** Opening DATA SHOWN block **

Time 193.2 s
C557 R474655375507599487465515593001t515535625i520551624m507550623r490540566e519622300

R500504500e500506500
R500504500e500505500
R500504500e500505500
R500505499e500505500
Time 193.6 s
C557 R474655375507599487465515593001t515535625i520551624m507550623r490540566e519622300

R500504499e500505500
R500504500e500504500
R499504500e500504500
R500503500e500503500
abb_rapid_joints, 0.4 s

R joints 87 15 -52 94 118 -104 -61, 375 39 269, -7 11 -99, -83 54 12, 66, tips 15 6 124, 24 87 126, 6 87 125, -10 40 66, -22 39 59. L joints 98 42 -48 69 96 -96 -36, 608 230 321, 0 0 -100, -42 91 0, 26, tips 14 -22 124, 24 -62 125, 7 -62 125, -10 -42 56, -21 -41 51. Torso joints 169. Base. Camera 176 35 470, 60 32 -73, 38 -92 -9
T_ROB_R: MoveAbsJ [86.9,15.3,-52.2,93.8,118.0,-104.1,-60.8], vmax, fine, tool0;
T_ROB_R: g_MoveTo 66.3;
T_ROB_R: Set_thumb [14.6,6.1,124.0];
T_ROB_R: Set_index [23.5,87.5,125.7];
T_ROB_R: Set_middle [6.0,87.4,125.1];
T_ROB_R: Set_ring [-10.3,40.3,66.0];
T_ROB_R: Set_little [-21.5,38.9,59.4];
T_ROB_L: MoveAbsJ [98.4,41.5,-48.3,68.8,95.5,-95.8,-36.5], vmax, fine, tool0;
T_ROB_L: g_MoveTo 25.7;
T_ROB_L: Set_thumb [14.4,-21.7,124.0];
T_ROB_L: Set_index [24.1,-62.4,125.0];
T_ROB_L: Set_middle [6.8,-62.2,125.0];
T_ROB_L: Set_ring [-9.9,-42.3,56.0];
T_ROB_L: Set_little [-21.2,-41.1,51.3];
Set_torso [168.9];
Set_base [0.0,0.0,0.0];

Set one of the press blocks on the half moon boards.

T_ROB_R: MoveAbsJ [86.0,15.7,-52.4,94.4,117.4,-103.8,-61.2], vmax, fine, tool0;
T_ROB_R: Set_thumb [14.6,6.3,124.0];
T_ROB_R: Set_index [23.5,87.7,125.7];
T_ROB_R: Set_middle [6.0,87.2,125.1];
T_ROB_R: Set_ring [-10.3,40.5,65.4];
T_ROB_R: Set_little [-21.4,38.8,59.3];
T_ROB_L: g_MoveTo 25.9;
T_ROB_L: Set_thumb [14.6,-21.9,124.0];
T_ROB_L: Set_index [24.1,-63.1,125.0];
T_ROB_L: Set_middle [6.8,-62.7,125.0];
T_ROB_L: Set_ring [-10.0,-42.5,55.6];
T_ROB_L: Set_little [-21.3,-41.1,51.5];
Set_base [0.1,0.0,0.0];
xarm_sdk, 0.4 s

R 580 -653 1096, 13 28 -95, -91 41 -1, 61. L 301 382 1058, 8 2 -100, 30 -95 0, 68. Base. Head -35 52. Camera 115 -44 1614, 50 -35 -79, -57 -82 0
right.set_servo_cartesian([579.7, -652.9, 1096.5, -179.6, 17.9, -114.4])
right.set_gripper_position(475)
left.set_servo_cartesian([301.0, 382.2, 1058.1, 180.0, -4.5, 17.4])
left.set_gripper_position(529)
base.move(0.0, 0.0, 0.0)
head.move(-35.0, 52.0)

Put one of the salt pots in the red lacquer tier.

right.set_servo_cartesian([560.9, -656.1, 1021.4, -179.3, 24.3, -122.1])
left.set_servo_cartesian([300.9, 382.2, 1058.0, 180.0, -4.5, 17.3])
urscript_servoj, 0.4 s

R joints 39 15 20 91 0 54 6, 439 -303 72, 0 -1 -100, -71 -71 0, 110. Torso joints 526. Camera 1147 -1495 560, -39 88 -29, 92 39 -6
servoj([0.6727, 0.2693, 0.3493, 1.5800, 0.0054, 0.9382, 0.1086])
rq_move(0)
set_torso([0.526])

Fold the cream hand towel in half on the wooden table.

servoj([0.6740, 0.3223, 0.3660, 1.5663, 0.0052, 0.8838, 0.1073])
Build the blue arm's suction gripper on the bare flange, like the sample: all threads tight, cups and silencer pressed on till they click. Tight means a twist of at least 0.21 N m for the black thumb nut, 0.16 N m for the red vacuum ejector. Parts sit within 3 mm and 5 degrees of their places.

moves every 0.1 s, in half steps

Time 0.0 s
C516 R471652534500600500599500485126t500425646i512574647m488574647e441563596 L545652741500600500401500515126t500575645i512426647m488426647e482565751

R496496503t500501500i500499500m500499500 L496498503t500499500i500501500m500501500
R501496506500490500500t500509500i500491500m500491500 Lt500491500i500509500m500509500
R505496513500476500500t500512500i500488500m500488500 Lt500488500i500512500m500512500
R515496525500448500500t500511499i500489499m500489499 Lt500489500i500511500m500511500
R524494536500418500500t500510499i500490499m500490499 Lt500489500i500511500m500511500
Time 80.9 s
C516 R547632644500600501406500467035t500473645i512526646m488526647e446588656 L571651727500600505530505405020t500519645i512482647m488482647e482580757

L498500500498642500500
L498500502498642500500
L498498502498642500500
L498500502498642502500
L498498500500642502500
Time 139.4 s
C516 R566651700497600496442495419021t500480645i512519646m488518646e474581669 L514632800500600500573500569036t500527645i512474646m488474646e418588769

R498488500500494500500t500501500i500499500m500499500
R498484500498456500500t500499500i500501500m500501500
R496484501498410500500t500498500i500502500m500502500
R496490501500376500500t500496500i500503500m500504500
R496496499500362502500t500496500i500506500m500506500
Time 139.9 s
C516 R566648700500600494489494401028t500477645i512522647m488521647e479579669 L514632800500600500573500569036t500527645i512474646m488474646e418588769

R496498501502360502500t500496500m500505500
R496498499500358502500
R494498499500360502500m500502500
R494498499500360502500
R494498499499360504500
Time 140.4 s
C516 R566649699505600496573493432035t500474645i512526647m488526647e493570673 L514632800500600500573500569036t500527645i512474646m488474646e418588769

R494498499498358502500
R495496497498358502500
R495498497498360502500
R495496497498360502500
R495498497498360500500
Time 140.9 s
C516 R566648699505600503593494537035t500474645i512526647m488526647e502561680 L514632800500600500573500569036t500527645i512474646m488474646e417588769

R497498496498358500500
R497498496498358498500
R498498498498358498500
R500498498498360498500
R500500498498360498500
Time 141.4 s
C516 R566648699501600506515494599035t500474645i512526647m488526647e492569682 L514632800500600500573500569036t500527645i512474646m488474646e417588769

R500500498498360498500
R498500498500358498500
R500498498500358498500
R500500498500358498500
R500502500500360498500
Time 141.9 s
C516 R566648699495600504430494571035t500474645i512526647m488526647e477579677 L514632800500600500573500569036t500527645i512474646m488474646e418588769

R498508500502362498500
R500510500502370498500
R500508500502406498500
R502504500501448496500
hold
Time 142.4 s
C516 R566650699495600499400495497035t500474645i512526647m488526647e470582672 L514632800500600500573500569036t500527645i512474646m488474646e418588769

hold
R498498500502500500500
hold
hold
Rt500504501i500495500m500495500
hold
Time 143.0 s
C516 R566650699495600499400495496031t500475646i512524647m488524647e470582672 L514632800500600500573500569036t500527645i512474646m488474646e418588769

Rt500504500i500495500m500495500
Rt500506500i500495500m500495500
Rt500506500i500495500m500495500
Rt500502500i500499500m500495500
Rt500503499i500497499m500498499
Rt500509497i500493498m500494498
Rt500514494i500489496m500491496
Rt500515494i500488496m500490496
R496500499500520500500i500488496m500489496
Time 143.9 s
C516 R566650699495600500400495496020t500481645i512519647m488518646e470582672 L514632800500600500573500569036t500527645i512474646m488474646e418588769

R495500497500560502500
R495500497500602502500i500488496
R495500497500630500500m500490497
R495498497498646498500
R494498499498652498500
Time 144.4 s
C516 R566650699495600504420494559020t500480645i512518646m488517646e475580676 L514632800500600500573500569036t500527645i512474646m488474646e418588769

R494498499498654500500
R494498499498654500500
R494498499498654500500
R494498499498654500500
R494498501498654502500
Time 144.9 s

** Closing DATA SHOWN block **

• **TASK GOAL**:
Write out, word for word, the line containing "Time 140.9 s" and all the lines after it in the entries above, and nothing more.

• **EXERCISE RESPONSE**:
Time 140.9 s
C516 R566648699505600503593494537035t500474645i512526647m488526647e502561680 L514632800500600500573500569036t500527645i512474646m488474646e417588769

R497498496498358500500
R497498496498358498500
R498498498498358498500
R500498498498360498500
R500500498498360498500
Time 141.4 s
C516 R566648699501600506515494599035t500474645i512526647m488526647e492569682 L514632800500600500573500569036t500527645i512474646m488474646e417588769

R500500498498360498500
R498500498500358498500
R500498498500358498500
R500500498500358498500
R500502500500360498500
Time 141.9 s
C516 R566648699495600504430494571035t500474645i512526647m488526647e477579677 L514632800500600500573500569036t500527645i512474646m488474646e418588769

R498508500502362498500
R500510500502370498500
R500508500502406498500
R502504500501448496500
hold
Time 142.4 s
C516 R566650699495600499400495497035t500474645i512526647m488526647e470582672 L514632800500600500573500569036t500527645i512474646m488474646e418588769

hold
R498498500502500500500
hold
hold
Rt500504501i500495500m500495500
hold
Time 143.0 s
C516 R566650699495600499400495496031t500475646i512524647m488524647e470582672 L514632800500600500573500569036t500527645i512474646m488474646e418588769

Rt500504500i500495500m500495500
Rt500506500i500495500m500495500
Rt500506500i500495500m500495500
Rt500502500i500499500m500495500
Rt500503499i500497499m500498499
Rt500509497i500493498m500494498
Rt500514494i500489496m500491496
Rt500515494i500488496m500490496
R496500499500520500500i500488496m500489496
Time 143.9 s
C516 R566650699495600500400495496020t500481645i512519647m488518646e470582672 L514632800500600500573500569036t500527645i512474646m488474646e418588769

R495500497500560502500
R495500497500602502500i500488496
R495500497500630500500m500490497
R495498497498646498500
R494498499498652498500
Time 144.4 s
C516 R566650699495600504420494559020t500480645i512518646m488517646e475580676 L514632800500600500573500569036t500527645i512474646m488474646e418588769

R494498499498654500500
R494498499498654500500
R494498499498654500500
R494498499498654500500
R494498501498654502500
Time 144.9 s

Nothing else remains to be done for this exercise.